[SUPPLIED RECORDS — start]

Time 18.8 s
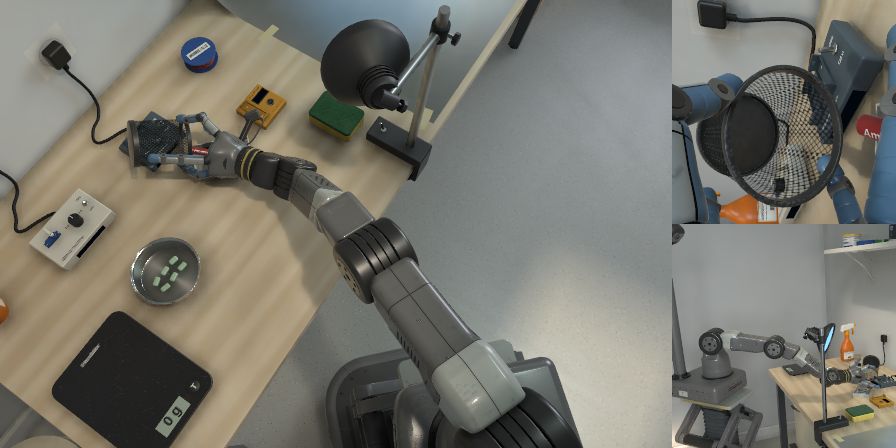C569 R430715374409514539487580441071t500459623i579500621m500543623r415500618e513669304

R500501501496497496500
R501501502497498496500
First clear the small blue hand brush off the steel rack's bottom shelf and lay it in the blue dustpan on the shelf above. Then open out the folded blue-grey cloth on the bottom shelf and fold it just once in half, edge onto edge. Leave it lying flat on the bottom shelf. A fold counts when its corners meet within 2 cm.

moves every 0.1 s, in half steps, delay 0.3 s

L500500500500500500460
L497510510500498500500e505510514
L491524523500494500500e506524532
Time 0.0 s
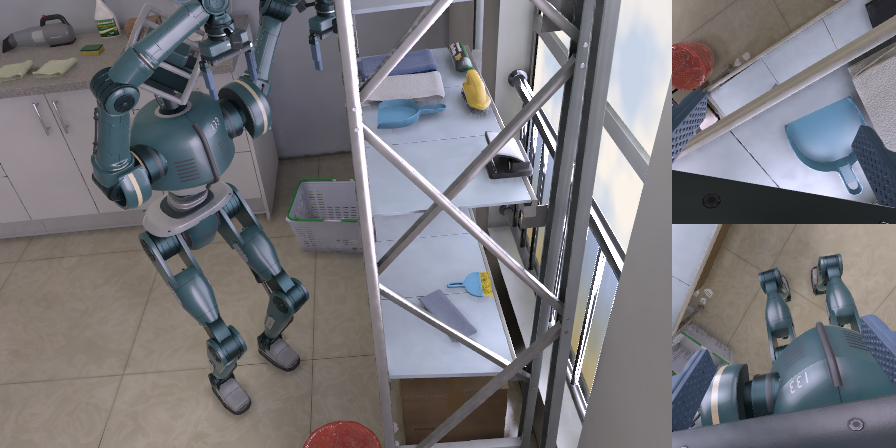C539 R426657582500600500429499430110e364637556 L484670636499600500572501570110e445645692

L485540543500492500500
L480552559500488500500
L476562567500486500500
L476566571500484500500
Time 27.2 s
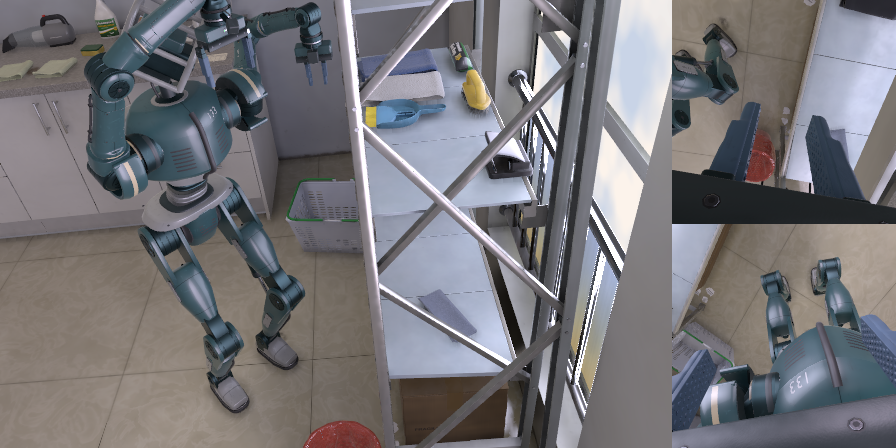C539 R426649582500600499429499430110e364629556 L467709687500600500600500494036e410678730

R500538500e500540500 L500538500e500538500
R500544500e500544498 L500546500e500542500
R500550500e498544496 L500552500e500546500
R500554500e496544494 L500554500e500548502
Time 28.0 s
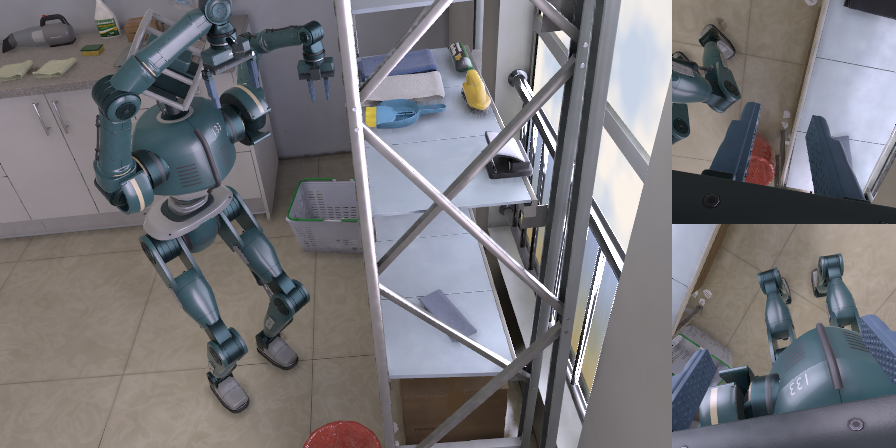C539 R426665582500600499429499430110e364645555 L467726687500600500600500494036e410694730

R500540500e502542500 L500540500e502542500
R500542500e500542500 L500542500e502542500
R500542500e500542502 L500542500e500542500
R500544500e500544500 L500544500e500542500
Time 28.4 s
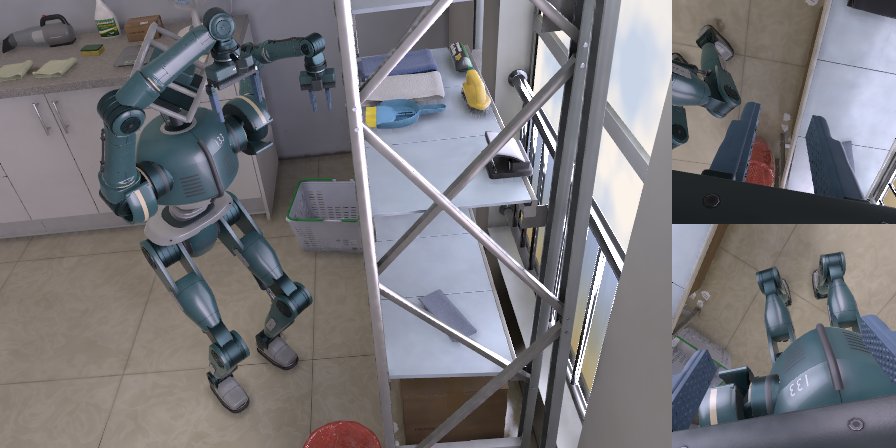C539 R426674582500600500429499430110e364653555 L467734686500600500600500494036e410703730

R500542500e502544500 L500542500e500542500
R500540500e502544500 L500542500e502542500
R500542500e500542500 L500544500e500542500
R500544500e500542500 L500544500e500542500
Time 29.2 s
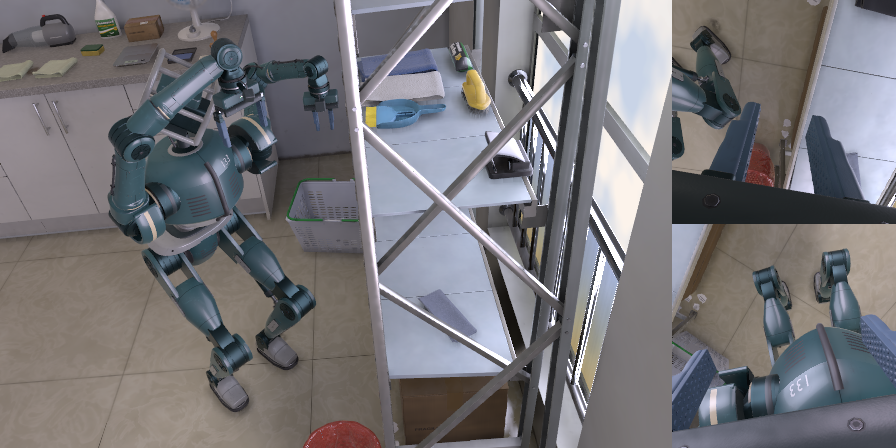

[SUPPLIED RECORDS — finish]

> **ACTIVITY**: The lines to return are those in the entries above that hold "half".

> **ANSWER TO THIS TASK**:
First clear the small blue hand brush off the steel rack's bottom shelf and lay it in the blue dustpan on the shelf above. Then open out the folded blue-grey cloth on the bottom shelf and fold it just once in half, edge onto edge. Leave it lying flat on the bottom shelf. A fold counts when its corners meet within 2 cm.
moves every 0.1 s, in half steps, delay 0.3 s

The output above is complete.